You can also configure custom materializations in dbt. Custom materializations are a powerful way to extend dbt's functionality to meet your specific needs.

Configuring materializations

By default, dbt models are materialized as "views". Models can be configured with a different materialization by supplying the materialized configuration parameter as shown below.

dbt_project.yml
# The following dbt_project.yml configures a project that looks like this:
# .
# └── models
# ├── csvs
# │   ├── employees.sql
# │   └── goals.sql
# └── events
# ├── stg_event_log.sql
# └── stg_event_sessions.sql

name: my_project
version: 1.0.0
config-version: 2

models:
my_project:
events:
# materialize all models in models/events as tables
+materialized: table
csvs:
# this is redundant, and does not need to be set
+materialized: view

Alternatively, materializations can be configured directly inside of the model sql files.
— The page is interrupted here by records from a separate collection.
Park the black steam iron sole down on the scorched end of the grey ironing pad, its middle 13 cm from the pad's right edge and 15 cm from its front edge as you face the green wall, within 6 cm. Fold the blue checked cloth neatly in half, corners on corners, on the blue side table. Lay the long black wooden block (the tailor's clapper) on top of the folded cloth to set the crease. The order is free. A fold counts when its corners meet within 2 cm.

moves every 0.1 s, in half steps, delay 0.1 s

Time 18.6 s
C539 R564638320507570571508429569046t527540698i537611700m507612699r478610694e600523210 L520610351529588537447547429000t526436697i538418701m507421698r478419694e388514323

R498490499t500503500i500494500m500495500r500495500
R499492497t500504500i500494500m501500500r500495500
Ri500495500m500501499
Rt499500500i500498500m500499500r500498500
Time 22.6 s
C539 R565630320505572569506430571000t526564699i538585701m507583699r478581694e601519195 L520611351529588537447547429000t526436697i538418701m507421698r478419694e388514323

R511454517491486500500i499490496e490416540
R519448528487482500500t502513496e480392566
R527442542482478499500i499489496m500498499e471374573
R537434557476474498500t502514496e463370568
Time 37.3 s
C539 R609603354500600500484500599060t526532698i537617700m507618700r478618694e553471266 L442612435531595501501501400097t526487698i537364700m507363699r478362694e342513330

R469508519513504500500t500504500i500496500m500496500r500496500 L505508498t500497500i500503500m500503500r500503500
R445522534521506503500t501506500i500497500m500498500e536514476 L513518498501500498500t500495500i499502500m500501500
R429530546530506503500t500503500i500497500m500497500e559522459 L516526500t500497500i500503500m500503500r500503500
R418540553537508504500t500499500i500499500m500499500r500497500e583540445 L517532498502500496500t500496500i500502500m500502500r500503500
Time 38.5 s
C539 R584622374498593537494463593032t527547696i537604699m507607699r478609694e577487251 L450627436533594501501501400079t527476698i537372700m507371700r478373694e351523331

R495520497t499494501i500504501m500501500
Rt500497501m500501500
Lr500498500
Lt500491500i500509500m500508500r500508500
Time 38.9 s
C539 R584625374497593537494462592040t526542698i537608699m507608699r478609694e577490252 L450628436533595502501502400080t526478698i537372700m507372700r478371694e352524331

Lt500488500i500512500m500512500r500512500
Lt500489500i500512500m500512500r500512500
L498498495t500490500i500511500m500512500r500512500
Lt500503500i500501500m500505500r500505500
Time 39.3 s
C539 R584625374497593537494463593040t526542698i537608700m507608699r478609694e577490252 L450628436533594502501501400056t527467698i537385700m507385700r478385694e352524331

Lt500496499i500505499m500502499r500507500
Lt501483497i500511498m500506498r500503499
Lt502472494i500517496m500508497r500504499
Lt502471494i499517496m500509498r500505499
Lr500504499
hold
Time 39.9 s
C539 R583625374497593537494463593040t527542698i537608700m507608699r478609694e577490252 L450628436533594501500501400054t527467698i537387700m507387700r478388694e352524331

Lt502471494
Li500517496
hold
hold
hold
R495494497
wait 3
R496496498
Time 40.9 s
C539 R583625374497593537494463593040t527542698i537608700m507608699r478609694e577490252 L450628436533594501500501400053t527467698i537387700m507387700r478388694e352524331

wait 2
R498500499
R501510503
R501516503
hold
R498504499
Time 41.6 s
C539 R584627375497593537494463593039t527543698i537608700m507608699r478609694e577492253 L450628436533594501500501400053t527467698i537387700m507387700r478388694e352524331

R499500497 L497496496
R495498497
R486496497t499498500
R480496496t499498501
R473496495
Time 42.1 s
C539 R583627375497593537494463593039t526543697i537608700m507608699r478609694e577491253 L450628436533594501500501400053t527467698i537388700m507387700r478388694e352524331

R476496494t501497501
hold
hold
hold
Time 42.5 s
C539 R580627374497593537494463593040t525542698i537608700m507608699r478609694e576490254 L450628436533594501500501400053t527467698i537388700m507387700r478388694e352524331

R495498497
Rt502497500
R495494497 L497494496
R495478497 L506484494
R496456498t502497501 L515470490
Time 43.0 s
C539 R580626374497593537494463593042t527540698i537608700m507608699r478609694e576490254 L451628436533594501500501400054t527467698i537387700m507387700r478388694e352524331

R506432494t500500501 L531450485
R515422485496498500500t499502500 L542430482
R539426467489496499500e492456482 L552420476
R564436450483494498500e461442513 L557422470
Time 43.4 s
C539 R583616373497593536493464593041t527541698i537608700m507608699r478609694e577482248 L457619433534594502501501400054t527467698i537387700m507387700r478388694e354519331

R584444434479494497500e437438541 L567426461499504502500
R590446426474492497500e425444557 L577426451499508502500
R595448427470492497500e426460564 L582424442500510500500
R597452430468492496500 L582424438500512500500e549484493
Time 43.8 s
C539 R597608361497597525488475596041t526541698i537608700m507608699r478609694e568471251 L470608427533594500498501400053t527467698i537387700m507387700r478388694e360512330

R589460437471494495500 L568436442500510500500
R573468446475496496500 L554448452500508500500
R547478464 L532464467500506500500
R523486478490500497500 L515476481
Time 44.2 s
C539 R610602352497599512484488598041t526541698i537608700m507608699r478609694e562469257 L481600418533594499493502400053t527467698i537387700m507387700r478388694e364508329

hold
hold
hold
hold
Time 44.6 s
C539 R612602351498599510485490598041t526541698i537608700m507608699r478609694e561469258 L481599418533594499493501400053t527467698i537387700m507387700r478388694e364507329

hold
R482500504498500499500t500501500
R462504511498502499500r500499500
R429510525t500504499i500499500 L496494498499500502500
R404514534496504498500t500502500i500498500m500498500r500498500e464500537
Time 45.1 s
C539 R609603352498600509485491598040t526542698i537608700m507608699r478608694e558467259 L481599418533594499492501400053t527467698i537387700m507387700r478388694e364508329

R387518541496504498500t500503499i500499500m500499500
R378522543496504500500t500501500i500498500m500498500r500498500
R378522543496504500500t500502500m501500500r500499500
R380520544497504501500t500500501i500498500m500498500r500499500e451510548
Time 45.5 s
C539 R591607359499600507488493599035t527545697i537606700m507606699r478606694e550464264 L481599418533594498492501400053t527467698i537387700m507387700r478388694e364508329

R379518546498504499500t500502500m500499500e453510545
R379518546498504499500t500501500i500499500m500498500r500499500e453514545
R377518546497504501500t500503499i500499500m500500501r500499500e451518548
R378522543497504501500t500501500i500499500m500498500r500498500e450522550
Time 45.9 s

This can be useful if you are also setting [Performance Optimization] configs for specific models (for example, Redshift specific configurations or BigQuery specific configurations).

models/events/stg_event_log.sql

{{ config(materialized='table', sort='timestamp', dist='user_id') }}

select *
from ...

Materializations

View

When using the view materialization, your model is rebuilt as a view on each run, via a create view as statement.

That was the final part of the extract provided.